Single cell technologies have unlocked the ability to profile molecular features, such as gene expression, chromatin accessibility, methylation, and protein surface markers, at the level of single cells. The challenge lies in making the most of the rich datasets that these technologies produce.
In this presentation Luca Pinello outlines SIMBA, a method for building gene regulatory maps. Starting with the matrices of data, SIMBA organises the cells into a two-dimensional map, where cells with common features are positioned closer together. Crucially, SIMBA labels the areas with the relevant features on the map, much like metadata on Google Maps. The concept aims to elucidate the underlying principles of gene regulation.

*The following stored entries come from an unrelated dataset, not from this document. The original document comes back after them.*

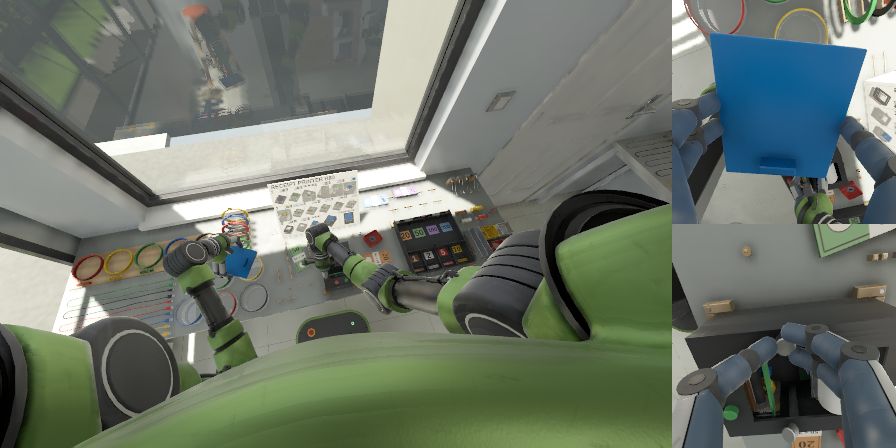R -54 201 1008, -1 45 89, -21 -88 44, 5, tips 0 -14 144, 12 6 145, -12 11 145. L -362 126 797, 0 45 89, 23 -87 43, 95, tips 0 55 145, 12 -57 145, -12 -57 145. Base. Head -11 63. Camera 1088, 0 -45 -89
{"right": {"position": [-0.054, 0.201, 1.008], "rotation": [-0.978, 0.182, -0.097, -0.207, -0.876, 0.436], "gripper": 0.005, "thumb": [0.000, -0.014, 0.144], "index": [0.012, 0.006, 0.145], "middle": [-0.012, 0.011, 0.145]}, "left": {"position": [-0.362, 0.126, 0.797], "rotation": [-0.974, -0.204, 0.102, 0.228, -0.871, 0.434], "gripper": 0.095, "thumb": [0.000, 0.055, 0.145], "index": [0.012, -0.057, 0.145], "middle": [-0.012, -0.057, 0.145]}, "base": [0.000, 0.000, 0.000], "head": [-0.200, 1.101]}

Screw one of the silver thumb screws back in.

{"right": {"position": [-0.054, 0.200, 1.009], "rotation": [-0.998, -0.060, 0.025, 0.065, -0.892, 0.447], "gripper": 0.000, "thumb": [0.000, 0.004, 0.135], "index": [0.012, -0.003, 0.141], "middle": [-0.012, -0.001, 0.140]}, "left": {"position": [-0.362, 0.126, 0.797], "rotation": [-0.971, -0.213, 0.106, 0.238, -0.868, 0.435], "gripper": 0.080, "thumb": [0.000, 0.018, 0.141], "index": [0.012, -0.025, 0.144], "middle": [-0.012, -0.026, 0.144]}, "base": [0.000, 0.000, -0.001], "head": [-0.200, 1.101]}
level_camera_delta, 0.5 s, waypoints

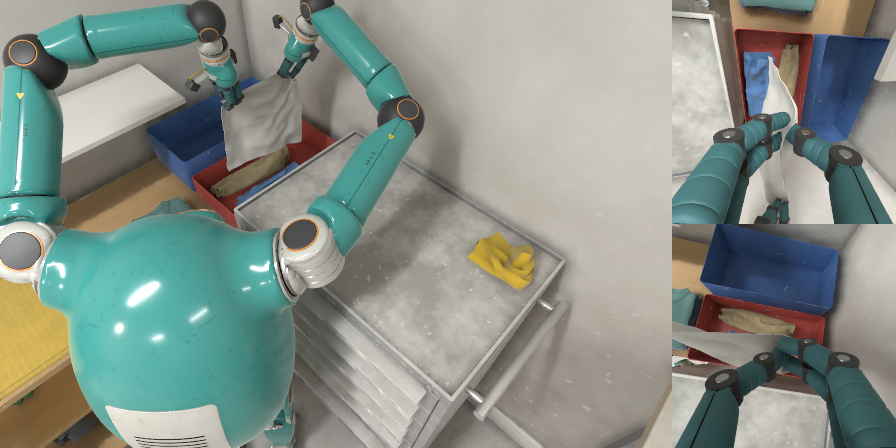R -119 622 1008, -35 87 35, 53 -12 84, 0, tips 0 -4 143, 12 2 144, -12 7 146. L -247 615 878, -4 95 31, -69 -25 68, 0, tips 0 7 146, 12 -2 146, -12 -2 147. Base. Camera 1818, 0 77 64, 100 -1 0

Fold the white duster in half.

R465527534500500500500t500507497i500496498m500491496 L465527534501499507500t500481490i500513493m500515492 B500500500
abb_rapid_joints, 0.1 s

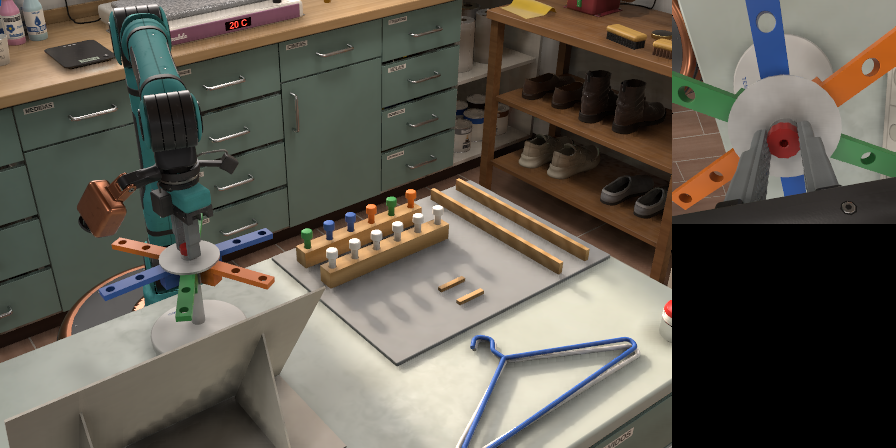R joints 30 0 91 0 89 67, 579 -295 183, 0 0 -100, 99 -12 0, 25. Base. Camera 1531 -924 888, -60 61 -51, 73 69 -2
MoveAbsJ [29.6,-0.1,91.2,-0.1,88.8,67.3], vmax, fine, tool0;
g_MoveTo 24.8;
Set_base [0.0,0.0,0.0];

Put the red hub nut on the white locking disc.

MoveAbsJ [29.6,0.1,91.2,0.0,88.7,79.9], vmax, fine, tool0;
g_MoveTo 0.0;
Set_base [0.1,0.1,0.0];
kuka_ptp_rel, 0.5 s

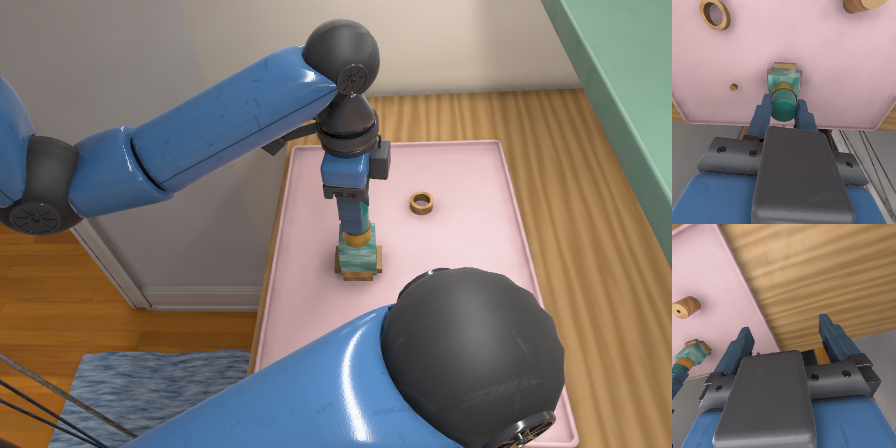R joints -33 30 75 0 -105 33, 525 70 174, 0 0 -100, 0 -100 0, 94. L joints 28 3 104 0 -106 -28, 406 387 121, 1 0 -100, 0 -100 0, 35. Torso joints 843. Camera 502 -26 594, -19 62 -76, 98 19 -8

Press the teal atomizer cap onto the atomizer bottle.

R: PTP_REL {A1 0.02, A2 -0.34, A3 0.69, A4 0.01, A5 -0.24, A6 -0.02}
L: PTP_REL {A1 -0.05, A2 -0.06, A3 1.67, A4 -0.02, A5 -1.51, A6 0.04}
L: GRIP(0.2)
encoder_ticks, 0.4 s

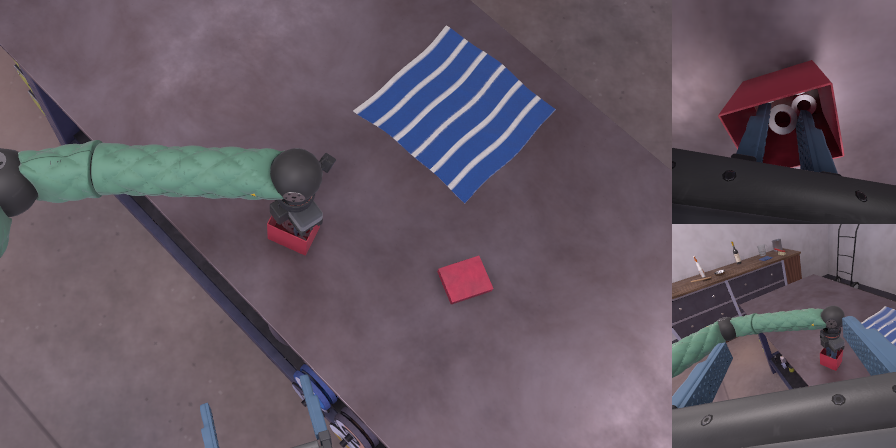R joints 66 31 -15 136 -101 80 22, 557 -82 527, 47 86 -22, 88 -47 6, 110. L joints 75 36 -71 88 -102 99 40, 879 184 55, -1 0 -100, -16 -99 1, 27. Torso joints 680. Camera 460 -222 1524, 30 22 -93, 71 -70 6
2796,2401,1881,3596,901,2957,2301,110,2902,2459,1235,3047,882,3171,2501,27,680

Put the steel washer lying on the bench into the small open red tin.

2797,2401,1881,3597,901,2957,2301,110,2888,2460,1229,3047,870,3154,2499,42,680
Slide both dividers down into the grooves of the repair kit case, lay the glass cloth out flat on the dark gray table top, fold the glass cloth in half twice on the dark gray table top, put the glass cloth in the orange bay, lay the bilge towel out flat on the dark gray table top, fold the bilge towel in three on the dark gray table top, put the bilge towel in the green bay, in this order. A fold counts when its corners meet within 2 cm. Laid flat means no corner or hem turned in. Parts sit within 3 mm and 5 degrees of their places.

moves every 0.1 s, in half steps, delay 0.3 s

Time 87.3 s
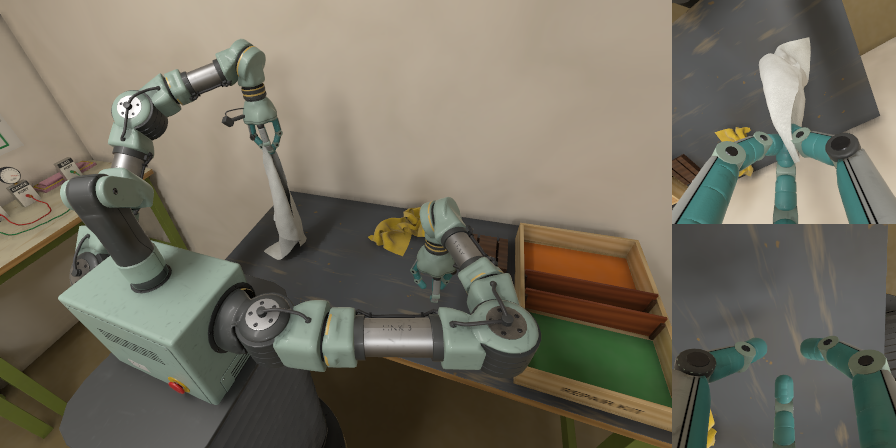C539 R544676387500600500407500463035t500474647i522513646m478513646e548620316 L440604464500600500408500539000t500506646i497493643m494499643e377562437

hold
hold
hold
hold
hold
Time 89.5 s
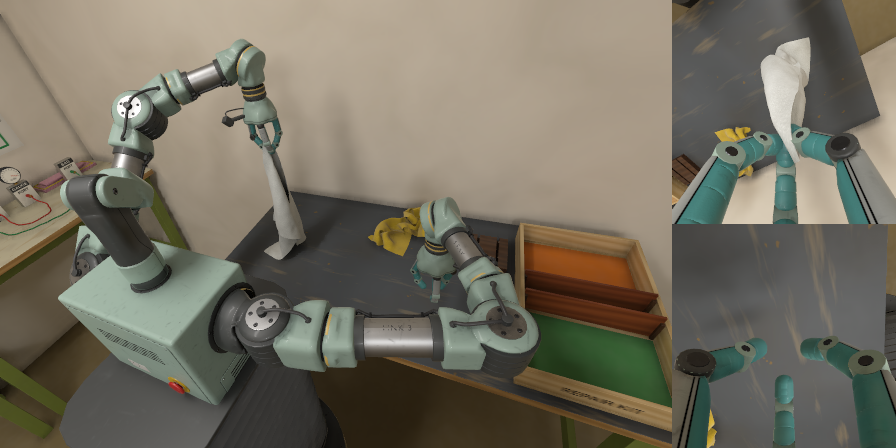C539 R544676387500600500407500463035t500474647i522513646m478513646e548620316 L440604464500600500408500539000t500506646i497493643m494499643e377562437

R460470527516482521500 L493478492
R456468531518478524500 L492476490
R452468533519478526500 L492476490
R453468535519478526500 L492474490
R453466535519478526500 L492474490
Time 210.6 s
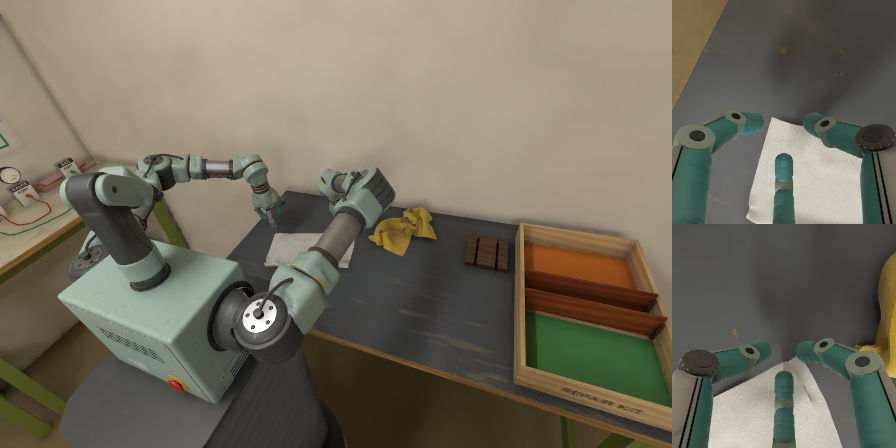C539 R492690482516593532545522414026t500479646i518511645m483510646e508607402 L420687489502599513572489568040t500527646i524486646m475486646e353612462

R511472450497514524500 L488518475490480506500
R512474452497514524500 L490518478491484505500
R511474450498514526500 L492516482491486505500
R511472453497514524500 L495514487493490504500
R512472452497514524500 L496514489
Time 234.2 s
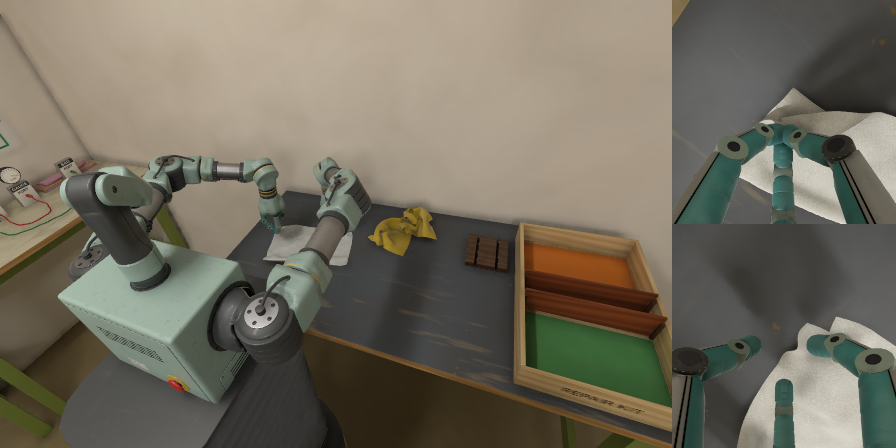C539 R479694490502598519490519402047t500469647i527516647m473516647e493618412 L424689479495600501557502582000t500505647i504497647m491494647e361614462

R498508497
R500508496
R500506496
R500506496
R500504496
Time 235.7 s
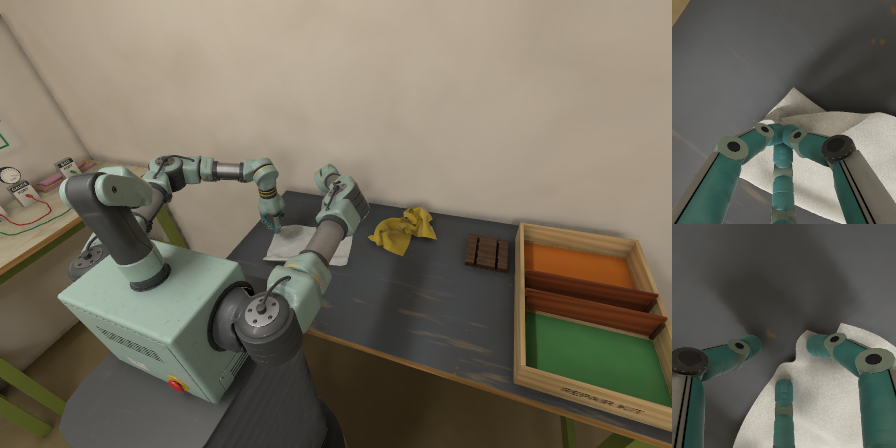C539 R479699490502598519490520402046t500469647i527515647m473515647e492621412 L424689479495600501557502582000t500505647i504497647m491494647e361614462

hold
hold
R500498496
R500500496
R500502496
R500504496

One method for analysing such data and constructing these maps is natural language processing (NLP). This technique enables computers to process and understand text and has broad applicability. In NLP, words are encoded as vectors in a latent space, where words with similar meanings are positioned closer together. The meaning of a word can then be inferred from its position relative to other words. For example, king + (woman – man) ≈ queen.
Embeddings can also capture hierarchical structures. For example, Pinello described how words within a tweet can be embedded in relation to higher-level elements such as hashtags, forming a hierarchical representation. Subsequent research has expanded the capabilities of NLP tools: not only can they embed individual words and sentences, but also entire hierarchical graphs. This enables the analysis of relationships across multiple levels of language, including words, sentences, and full articles.
Applied to biology, SIMBA can construct a hierarchical graph of the many factors which impact changes in gene expression. This graph connects genes and cells to secondary features like ATAC-seq peaks, motifs, and K-mers. After embedding the graph, researchers can explore the latent space and locate relevant cells with important features.
By leveraging proximity in the embedded space, SIMBA facilitates the identification of key genes, transcriptional regulators, and regulatory regions associated with specific cell types.